Startup elevio ends the inconvenience of FAQs and support portals

- March 18, 2014 3 MIN READ

Many website managers agree that responding to a flurry of questions sent through the ‘help’ or ‘support’ section is a tedious process. But the reality is, businesses should regard visitors to their website as potential newcomers, providing enough instruction and guidelines for them to be able to fill out forms, submit bank details, and overall, familiarise themselves with the site.

A new Australian startup elevio offers a way for website owners to cut down time spent on answering queries. Rather than rely on traditional streams like email, FAQs systems or support portals, elevio allows website owners to show contextual-based tips to their visitors to help the out where and when they need it.

Through its system, website owners can place question marks next to questions in application forms, or anything else that they feel may trigger confusion. The end-user can hover their mouse over the question mark for explanations and guidelines.

The startup was launched publicly in January this year and founded by Melbourne entrepreneurs, Chris Duell and Matt Trimarchi. Duell says that they run a few different websites and are regularly addressed by customers who ask the same questions.

“We have an FAQs section and a support portal, but still we get the same questions coming in. We just thought there needed to be a better way, so we created a system where we could identify pages that were causing people the most troubles, and let them click on items on the page to have a tip shown to them explaining what to do,” says Duell.

He adds that elev.io is the only SaaS product that provides this functionality. All three plans come with a 30-day free trial, starting from $9.99 a month, moving onto $49.99 and $99.99 a month.


Matt Trimarchi and Chris Duell, Co-Founders of elevio and VentureCraft

The co-founders initially spent a couple of months getting a minimum viable product out as the private beta, ironing out any bugs spotted in the system.

“Though we were working on [elevio] as a Minimum Viable Product, we still planned out the app to ensure that as the site grew, we’d be able to handle change requests and scalability. This was something that was important at the outset, since if we gained a high traffic customer early on, we needed to ensure that wouldn’t affect other customers,” says Duell.

Though no numbers were revealed, Duell says the only costs involved were in the development of the site, domain name and hosting.

“It’s been a really bootstrapped project. As we grow, the main cost we will have is scaling the servers to support increased load,” he says.

As the co-founders of VentureCraft, an app development firm, they’ve been able to invest their earnings from other projects like Hired.com.au into elevio. They don’t plan on raising external investment.

“If we can get a working product out the door, while retaining full ownership and direction, then that’s the choice we’ll always make,” says Duell.

As it’s still early days, Duell and Trimarchi are relying heavily on word-of-mouth as well as listings on startup sites and blogs to gain traction.

“We also have a small ‘powered by elevio’ link at the bottom of the widget when it is shown on customers’ sites. This is a similar marketing approach to other widget based SaaS companies like olark and uservoice,” says Duell.
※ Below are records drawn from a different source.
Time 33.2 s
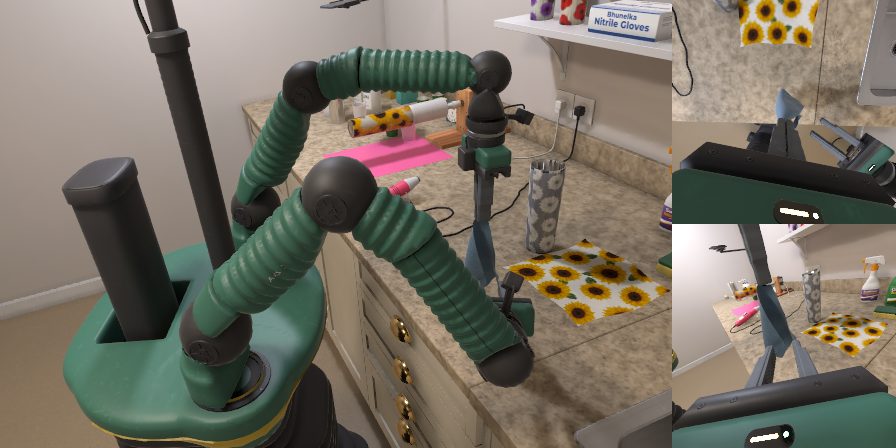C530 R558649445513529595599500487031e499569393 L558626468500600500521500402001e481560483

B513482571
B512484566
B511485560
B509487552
Their biggest challenges thus far have one faced by many startups – self-doubt and marketing.  Duell says they’ve been constantly asking themselves ‘will people like our offering?’ and ‘how are we going to spread the word?’ – as well other ‘what if this’ and ‘what if that’ questions.

“But we’ve learnt in the past that they are all questions that don’t have definite answers and shouldn’t hold us back. So we chose to ignore the ‘what ifs’ and get our product to market early, and use feedback to gauge where we should go next,” says Duell.
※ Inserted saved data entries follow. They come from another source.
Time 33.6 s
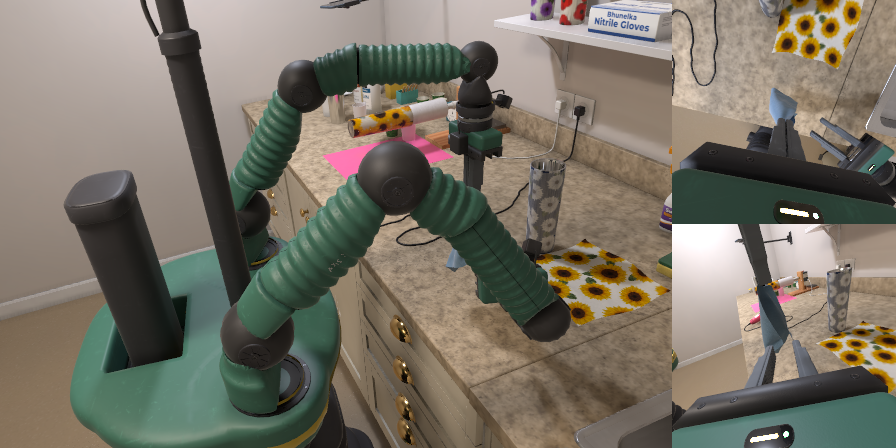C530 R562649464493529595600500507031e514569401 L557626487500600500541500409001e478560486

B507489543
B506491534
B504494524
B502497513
He continues, saying feedback from early bird customers is the most valuable piece of information you can get – albeit taken with a grain of salt.
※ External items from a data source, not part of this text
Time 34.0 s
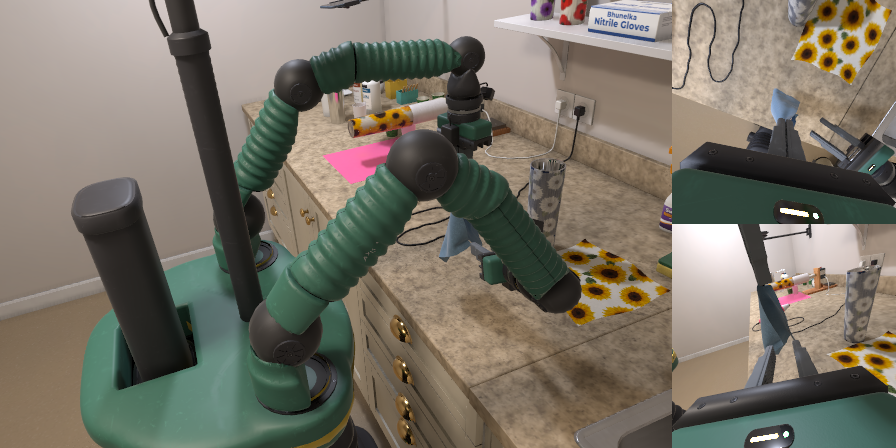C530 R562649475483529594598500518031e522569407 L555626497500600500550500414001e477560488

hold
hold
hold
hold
“They are the people willing to get on board early, and are willing to actually help you succeed so they too can succeed with the help of your product. It’s a cycle that aids both parties,” says Duell.

Duell admits the only plans they have in their books to customer acquisition and to allow their users’ feedback and natural progression guide their next steps in terms of product refinement.

“We of course have plans to get as many customers as we can … but we want to take an organic approach rather than just try and shove the product in front of everyone before we have all bases covered 100 percent,” he says.